Ao GLOBO, Marco Aurélio Mello afirmou que decidiu trabalhar durante o recesso porque permanecerá em Brasília, por conta da pandemia, e negou que a decisão tenha relação com o HC do juiz de garantias. Ele adiantou, ressaltando não conhecer o pedido, que não concede HCs coletivos — esse é o caso em questão.
"Eu não tenho conhecimento. Parece que é um habeas corpus. Agora, eu não estou entendendo, porque geralmente habeas corpus é para preservar com relação ao cidadão a liberdade de ir e vir. E parece que se trata de um habeas corpus coletivo. Eu, individualmente, não concedo habeas corpus coletivo", disse.
O ministro disse que também trabalhou no recesso de julho, quando o presidente do STF era Dias Toffoli. O Supremo confirmou que ele e Alexandre de Moraes já adotaram a mesma postura, de avisar que estariam trabalhando, em outras ocasiões passadas.
Marco Aurélio nega que tenha decidido trabalhar como forma de disputar protagonismo ou mesmo retaliar Fux, com quem já teve embates, especialmente após o presidente derrubar uma liminar sua que soltou o traficante conhecido como André do Rap .
"Eu não sou uma pessoa de retaliar. Eu simplesmente sinto. Escorrega comigo como o presidente (Luiz Fux) escorregou, cassar minha decisão e me submeter à execração pública, fico triste, adoto a postura que entendo que devo adotar, mas não adoto retaliação. Eu sou um bom cristão", disse Marco Aurélio.

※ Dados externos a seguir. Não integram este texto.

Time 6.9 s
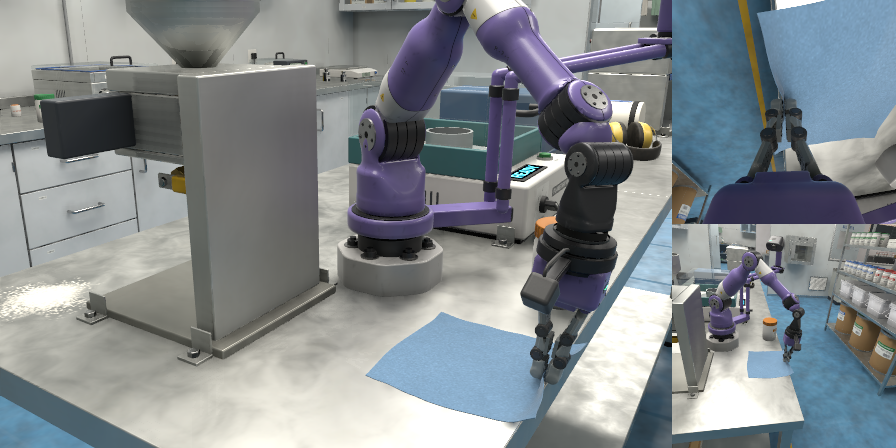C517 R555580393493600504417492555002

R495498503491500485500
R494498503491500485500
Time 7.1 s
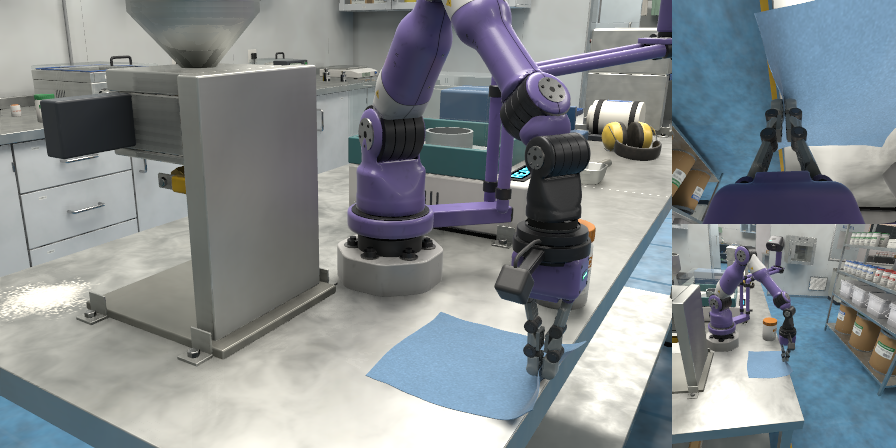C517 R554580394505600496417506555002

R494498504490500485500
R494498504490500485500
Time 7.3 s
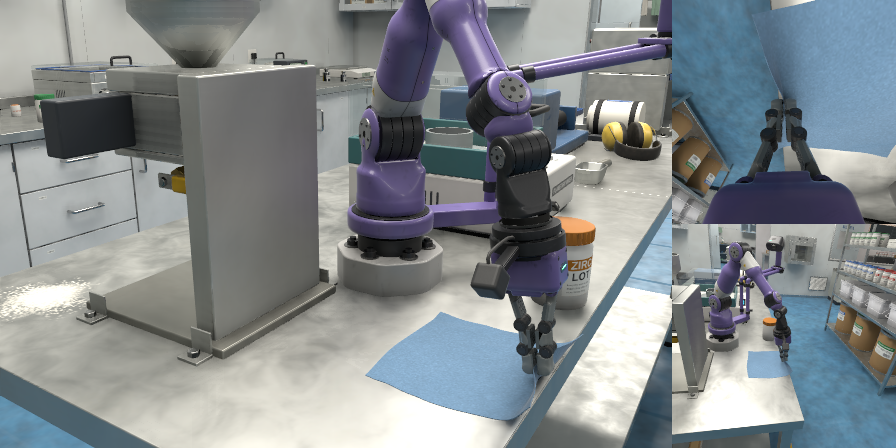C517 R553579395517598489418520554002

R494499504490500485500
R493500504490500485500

"Ficando aqui eu adianto a minha parte. Eu estou isolado, acho que é a melhor vacina por enquanto. Não vou agora baixar guarda e ir para o Rio", completa.
O gabinete do ministro Ricardo Lewandowski informou que ele continuará despachando nos processos sob sua relatoria durante o recesso forense e o mês de janeiro. Segundo a nota, sendo relator de diversos processos sobre a Covid-19 , ele "não se sente no direito de descansar diante do enfrentamento da pandemia". "Está isolado em casa desde março, trabalhando normalmente e entende ser importante colaborar com a Presidência do STF, tendo em vista o acréscimo no volume de processos que a pandemia trouxe à Corte", afirma o comunicado.
O advogado Antonio Carlos de Almeida Castro, conhecido como Kakay, é um dos que assinam o HC protocolado no Supremo. Ele reclama que o processo ainda não foi distribuído. Kakay argumenta que o habeas corpus coletivo não levará à soltura de criminosos condenados presos nem haverá anulação de processos.
"O pedido é para que seja revogada a decisão do ministro Fux, uma decisão de janeiro. E o mais importante deste caso é que isso vá ao plenário. Juiz de garantia é a maior conquista do processo penal brasileiro", diz o advogado.